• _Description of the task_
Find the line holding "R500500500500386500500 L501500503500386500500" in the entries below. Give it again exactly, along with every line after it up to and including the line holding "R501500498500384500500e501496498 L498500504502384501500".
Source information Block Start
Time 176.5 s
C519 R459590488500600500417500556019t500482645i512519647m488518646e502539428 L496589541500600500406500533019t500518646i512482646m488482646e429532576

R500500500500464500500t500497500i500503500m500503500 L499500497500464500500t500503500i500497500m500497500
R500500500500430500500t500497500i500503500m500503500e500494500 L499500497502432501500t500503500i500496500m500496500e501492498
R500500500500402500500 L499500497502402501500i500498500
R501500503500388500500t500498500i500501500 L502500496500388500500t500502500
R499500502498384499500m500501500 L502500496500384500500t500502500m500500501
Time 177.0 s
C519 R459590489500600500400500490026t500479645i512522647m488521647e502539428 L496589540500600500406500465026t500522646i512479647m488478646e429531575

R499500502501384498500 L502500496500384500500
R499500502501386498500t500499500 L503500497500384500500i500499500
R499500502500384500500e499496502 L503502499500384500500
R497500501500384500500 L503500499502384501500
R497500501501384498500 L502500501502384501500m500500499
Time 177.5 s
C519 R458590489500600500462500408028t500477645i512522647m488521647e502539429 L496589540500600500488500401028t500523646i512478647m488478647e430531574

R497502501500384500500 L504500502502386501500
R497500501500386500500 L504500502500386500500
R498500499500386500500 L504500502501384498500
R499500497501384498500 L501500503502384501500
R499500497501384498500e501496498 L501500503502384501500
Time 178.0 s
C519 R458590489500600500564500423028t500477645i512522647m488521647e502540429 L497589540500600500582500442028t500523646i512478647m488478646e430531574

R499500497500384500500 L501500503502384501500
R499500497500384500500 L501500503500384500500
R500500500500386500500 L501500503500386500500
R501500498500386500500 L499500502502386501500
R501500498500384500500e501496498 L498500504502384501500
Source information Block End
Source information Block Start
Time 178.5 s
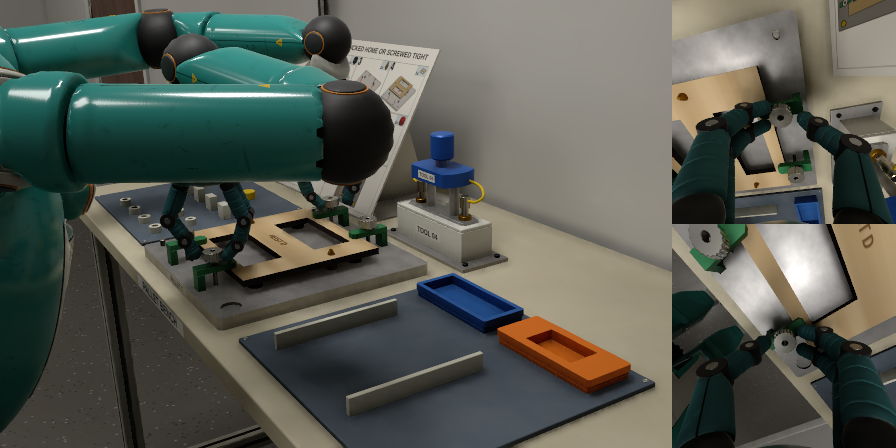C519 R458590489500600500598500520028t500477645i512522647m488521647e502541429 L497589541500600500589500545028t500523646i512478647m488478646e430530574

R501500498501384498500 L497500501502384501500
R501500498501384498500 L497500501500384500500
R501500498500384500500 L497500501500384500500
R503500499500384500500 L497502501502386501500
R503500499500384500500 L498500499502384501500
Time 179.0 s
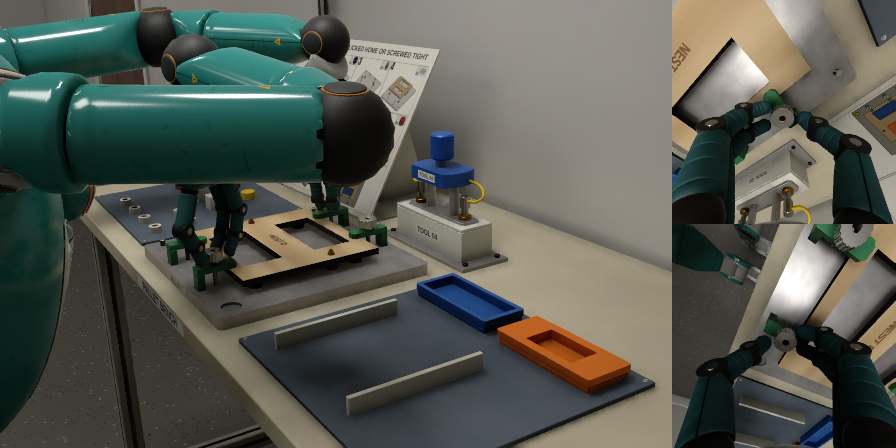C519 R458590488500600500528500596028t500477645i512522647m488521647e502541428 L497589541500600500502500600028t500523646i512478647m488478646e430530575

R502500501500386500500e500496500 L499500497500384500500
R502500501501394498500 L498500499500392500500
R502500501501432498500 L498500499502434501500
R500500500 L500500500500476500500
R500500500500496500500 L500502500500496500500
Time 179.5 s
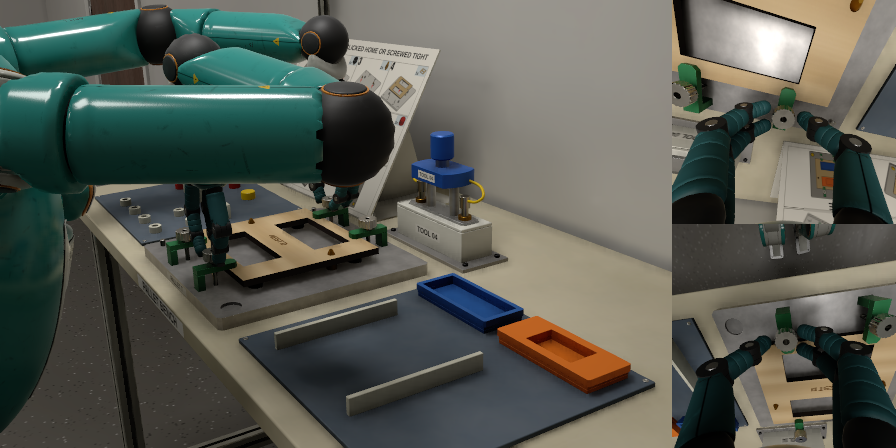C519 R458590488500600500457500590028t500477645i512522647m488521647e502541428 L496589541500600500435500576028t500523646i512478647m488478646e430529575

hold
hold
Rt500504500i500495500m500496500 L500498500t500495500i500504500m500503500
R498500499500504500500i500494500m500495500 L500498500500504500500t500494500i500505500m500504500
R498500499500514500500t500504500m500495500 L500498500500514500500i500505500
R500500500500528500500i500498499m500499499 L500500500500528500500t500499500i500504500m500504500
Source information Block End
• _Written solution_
R500500500500386500500 L501500503500386500500
R501500498500386500500 L499500502502386501500
R501500498500384500500e501496498 L498500504502384501500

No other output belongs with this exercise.